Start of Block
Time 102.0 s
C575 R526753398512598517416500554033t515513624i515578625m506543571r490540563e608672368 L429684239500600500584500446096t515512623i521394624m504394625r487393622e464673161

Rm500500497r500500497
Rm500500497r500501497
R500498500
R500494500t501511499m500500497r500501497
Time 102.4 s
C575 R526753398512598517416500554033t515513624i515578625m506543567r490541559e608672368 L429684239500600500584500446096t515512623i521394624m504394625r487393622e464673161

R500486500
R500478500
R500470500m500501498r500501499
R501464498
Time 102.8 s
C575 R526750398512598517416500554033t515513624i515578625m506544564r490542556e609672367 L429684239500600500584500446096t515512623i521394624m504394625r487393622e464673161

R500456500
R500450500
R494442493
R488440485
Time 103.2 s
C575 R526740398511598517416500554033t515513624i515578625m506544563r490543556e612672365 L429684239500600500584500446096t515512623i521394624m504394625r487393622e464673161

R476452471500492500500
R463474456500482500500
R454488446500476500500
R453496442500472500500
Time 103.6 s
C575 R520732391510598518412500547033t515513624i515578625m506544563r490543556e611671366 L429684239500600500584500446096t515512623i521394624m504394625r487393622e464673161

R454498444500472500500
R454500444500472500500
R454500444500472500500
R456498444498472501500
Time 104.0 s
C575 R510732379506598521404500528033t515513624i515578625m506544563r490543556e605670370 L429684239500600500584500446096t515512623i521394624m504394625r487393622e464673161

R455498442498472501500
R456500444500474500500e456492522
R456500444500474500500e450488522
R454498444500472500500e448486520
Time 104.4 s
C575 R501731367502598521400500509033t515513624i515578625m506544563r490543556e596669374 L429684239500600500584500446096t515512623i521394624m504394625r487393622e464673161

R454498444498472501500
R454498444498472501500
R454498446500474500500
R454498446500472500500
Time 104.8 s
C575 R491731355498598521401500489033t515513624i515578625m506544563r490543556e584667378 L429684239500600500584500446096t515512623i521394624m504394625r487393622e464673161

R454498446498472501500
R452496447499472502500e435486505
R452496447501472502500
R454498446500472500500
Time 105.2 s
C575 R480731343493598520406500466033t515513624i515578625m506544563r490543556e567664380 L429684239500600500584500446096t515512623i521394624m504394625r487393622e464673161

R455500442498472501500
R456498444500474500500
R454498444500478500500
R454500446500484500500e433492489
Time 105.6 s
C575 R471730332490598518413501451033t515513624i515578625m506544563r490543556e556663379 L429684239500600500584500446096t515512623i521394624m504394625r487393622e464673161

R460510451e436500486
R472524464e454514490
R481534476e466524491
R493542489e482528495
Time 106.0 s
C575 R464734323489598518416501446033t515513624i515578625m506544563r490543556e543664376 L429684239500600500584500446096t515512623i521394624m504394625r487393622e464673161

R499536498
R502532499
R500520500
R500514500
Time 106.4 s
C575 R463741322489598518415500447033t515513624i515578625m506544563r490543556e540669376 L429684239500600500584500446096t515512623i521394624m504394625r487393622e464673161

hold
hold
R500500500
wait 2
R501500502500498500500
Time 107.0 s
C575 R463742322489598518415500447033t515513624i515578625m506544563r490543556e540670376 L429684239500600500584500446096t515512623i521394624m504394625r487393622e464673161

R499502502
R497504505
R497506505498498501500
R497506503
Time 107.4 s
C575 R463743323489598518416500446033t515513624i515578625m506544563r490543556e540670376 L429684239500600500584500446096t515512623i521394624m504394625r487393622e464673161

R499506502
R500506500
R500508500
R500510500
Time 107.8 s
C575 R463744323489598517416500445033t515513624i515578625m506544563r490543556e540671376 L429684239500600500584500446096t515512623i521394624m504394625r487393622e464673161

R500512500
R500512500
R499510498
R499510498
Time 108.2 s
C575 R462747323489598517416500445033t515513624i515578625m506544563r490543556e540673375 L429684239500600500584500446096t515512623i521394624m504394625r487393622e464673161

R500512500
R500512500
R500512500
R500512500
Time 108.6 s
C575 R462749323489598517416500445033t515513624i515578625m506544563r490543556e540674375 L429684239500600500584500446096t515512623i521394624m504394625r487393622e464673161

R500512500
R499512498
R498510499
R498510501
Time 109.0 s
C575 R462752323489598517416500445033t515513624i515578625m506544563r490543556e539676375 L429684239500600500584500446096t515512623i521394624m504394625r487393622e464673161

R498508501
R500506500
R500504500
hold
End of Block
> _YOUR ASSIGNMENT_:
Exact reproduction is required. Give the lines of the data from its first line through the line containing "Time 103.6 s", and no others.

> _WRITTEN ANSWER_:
Time 102.0 s
C575 R526753398512598517416500554033t515513624i515578625m506543571r490540563e608672368 L429684239500600500584500446096t515512623i521394624m504394625r487393622e464673161

Rm500500497r500500497
Rm500500497r500501497
R500498500
R500494500t501511499m500500497r500501497
Time 102.4 s
C575 R526753398512598517416500554033t515513624i515578625m506543567r490541559e608672368 L429684239500600500584500446096t515512623i521394624m504394625r487393622e464673161

R500486500
R500478500
R500470500m500501498r500501499
R501464498
Time 102.8 s
C575 R526750398512598517416500554033t515513624i515578625m506544564r490542556e609672367 L429684239500600500584500446096t515512623i521394624m504394625r487393622e464673161

R500456500
R500450500
R494442493
R488440485
Time 103.2 s
C575 R526740398511598517416500554033t515513624i515578625m506544563r490543556e612672365 L429684239500600500584500446096t515512623i521394624m504394625r487393622e464673161

R476452471500492500500
R463474456500482500500
R454488446500476500500
R453496442500472500500
Time 103.6 s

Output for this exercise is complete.